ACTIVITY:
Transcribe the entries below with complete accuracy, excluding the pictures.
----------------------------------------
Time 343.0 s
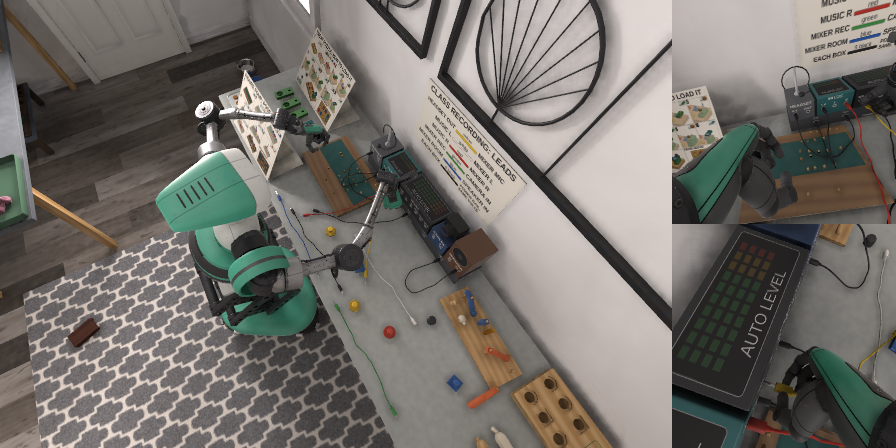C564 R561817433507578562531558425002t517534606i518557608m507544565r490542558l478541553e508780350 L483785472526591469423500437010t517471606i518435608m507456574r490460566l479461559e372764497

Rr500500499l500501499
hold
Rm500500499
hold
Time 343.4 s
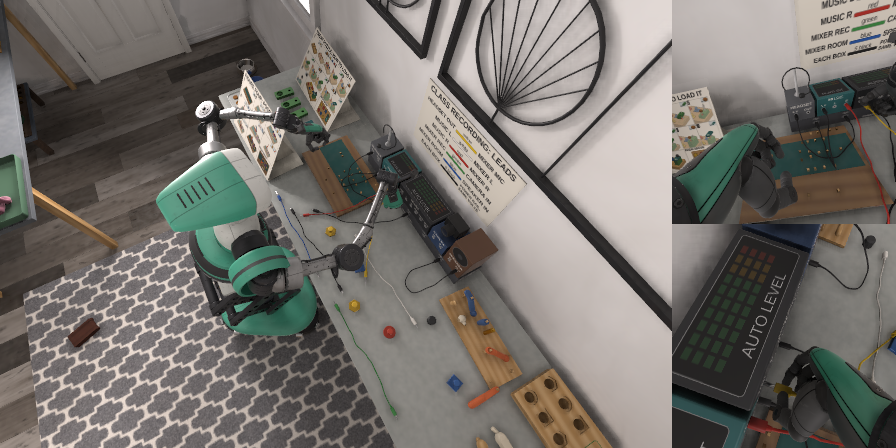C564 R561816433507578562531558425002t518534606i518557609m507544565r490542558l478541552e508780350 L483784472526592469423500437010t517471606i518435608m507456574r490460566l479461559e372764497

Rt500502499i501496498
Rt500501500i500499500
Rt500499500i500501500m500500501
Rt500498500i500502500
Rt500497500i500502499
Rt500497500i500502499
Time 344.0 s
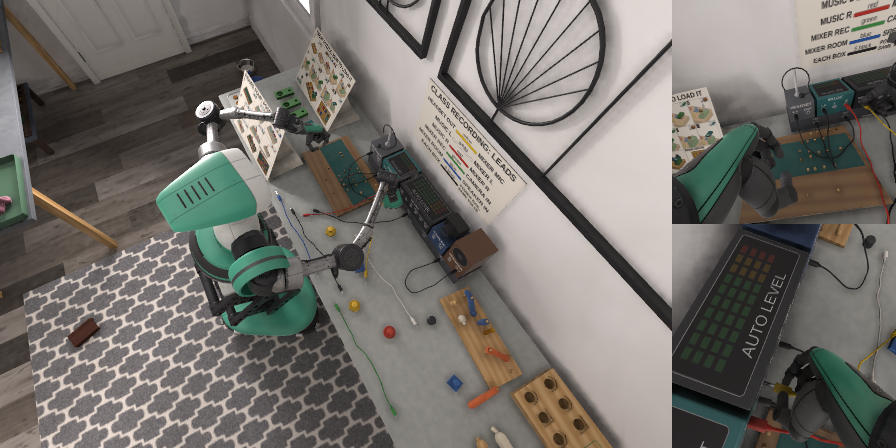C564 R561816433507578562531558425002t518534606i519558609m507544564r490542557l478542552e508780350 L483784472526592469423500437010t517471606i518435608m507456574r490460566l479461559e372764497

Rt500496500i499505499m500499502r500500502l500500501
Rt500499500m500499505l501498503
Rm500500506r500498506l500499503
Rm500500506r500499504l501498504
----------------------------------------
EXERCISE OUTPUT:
Time 343.0 s
C564 R561817433507578562531558425002t517534606i518557608m507544565r490542558l478541553e508780350 L483785472526591469423500437010t517471606i518435608m507456574r490460566l479461559e372764497

Rr500500499l500501499
hold
Rm500500499
hold
Time 343.4 s
C564 R561816433507578562531558425002t518534606i518557609m507544565r490542558l478541552e508780350 L483784472526592469423500437010t517471606i518435608m507456574r490460566l479461559e372764497

Rt500502499i501496498
Rt500501500i500499500
Rt500499500i500501500m500500501
Rt500498500i500502500
Rt500497500i500502499
Rt500497500i500502499
Time 344.0 s
C564 R561816433507578562531558425002t518534606i519558609m507544564r490542557l478542552e508780350 L483784472526592469423500437010t517471606i518435608m507456574r490460566l479461559e372764497

Rt500496500i499505499m500499502r500500502l500500501
Rt500499500m500499505l501498503
Rm500500506r500498506l500499503
Rm500500506r500499504l501498504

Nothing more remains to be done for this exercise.